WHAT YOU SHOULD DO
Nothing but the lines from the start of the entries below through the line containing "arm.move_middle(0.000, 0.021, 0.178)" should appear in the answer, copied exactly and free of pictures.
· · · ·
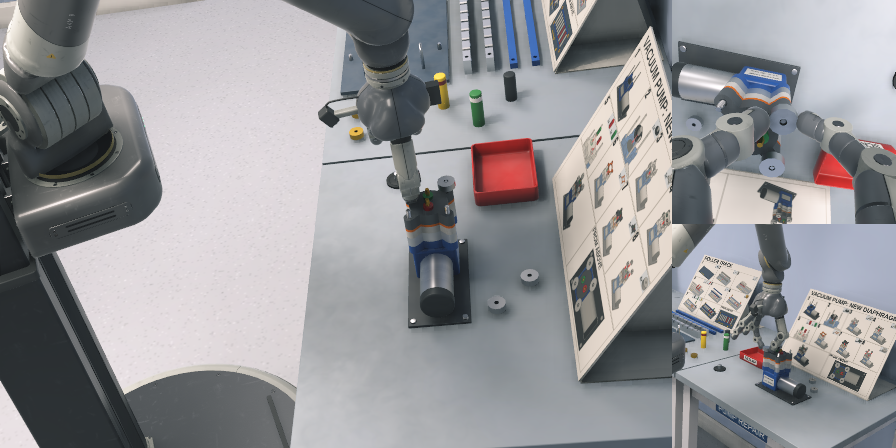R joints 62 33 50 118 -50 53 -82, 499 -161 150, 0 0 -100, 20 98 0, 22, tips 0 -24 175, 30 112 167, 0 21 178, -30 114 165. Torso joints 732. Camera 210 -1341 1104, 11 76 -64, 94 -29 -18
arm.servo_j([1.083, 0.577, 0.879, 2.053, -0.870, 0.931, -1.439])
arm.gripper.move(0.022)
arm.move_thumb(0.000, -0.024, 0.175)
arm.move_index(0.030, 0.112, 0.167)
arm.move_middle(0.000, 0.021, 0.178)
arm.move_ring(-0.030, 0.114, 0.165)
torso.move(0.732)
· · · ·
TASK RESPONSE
R joints 62 33 50 118 -50 53 -82, 499 -161 150, 0 0 -100, 20 98 0, 22, tips 0 -24 175, 30 112 167, 0 21 178, -30 114 165. Torso joints 732. Camera 210 -1341 1104, 11 76 -64, 94 -29 -18
arm.servo_j([1.083, 0.577, 0.879, 2.053, -0.870, 0.931, -1.439])
arm.gripper.move(0.022)
arm.move_thumb(0.000, -0.024, 0.175)
arm.move_index(0.030, 0.112, 0.167)
arm.move_middle(0.000, 0.021, 0.178)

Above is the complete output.